One evening I though it would be cool to implement parser combinators in Scheme. The results are explained in this blog post.
Download: parser-combinators.scm
The code will run in Chicken Scheme.
We can define a parser as a procedure which takes an input string and an index (i.e. the index of the current character on the input). If the parse succeeds, it returns a value and an index ≥ the original index to the unconsumed input. On failure it returns #f for the both the value and index (the index is checked for failure and the value is ignored).
The two simplest parsers are fail, which always fails, and (return v), which always succeeds and returns v without consuming any input.
(define fail (lambda (s i) (values #f #f)))
(define (return v) (lambda (s i) (values v i)))
The parser any-char removes one character of the input or fails if the end of the input is reached.
(define any-char
(lambda (s i)
(if (< i (string-length s))
(values (string-ref s i) (+ i 1))
(values #f #f))))
On their own, parser procedures are cumbersome. Haskell provides a neat solution: do notation. Now for some Macro Magic. Let’s write a macro called parser which allows us to write Haskell-style code.
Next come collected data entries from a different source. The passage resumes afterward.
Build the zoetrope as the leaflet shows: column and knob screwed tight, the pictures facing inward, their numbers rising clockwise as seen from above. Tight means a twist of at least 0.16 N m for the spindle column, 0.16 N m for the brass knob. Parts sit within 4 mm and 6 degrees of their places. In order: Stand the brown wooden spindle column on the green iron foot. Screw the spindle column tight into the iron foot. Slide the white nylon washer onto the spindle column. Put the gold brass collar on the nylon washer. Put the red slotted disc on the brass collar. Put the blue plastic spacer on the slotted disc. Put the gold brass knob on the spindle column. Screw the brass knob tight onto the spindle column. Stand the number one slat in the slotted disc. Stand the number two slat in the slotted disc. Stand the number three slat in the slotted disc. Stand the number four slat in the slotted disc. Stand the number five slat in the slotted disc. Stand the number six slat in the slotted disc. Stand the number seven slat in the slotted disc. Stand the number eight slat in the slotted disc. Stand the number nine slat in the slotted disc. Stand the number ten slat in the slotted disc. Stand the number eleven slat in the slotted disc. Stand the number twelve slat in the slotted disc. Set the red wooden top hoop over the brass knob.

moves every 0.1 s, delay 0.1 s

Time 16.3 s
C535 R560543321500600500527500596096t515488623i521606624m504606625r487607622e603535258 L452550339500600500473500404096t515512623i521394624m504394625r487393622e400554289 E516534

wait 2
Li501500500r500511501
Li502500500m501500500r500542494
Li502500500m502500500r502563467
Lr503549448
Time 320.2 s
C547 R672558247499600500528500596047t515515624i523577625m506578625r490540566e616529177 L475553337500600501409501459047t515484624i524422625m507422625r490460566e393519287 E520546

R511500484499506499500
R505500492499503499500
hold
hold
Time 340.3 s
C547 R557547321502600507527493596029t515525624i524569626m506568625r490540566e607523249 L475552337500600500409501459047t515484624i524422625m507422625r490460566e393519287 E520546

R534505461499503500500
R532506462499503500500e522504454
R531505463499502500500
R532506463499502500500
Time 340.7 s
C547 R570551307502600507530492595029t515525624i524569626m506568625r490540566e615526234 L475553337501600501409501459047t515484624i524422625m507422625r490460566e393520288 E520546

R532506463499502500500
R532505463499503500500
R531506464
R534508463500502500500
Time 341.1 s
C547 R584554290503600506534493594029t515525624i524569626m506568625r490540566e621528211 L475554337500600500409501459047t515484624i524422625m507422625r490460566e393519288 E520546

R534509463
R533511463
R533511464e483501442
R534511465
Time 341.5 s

(define-for-syntax *v-name* (gensym 'v))
(define-for-syntax *s-name* (gensym 's))
(define-for-syntax *i-name* (gensym 'i))
(define-for-syntax (expand-parser-body forms)
(match forms
[(_ '<- _)
(error "parser must end with non-binding form")]
[(p)
`(,p ,*s-name* ,*i-name*)]
[(v '<- p . xs)
`(let-values ([(,v ,*i-name*) (,p ,*s-name* ,*i-name*)])
(if ,*i-name*
,(expand-parser-body xs)
(values #f #f)))]
[(p . xs)
`(let-values ([(,*v-name* ,*i-name*) (,p ,*s-name* ,*i-name*)])
(if ,*i-name*
,(expand-parser-body xs)
(values #f #f)))]))
(define-macro (parser . body)
`(lambda (,*s-name* ,*i-name*)
,(expand-parser-body body)))
Now we can write parsers which look and work just like Haskell code!
(define two-chars-swap
(parser
a <- any-char
b <- any-char
(return (string b a))))
This example shows how we can use the any-char parser to write a parser to read two characters returning the string of the characters in reverse order. The results of any-char are bound to local variables which can be used immediately after definition.
How does this work? Let’s look at what two-chars-swap expands into.
1: (lambda (s3 i4)
2: (let-values ([(a i4) (any-char s3 i4)])
3: (if i4
4: (let-values ([(b i4) (any-char s3 i4)])
5: (if i4
6: ((return (string b a)) s3 i4)
7: (values #f #f)))
8: (values #f #f))))
In line 1 we see the parser is actually a function, which takes a string (s3) and an index (i4), as expected (these are gensym’d variable names). Line 2 binds the result of calling any-char with the string and index to the a variable defined by the user. Notice how the call is implicit in the unexpanded form. The new index is re-bound to i4, shadowing the original index. Line 3 tests the index to see if the parse failed. Failure here causes failure for the whole parser (line 8). Otherwise we continue and call any-char again with the new index, binding the result to b and shadowing i4 just like in line 2. Line 5 checks for failure (line 7). Finally we call the (return (string b a)) parser, whose result is also the result of the whole parser.
No parser demo is complete without an implementation of an infix calculator language. One disadvantage of parser combinators is that left-recursion is not allowed (it will cause an infinite loop). This can be overcome by using a loop to slurp up sequences of operators of the same precedence, e.g. 1 + 2 + 3. See this page for a good explanation. Curiously, most examples I found on the web were wrong (they would parse "1 + 2" ignoring "+ 3"). I guess nobody actually tests their grammars.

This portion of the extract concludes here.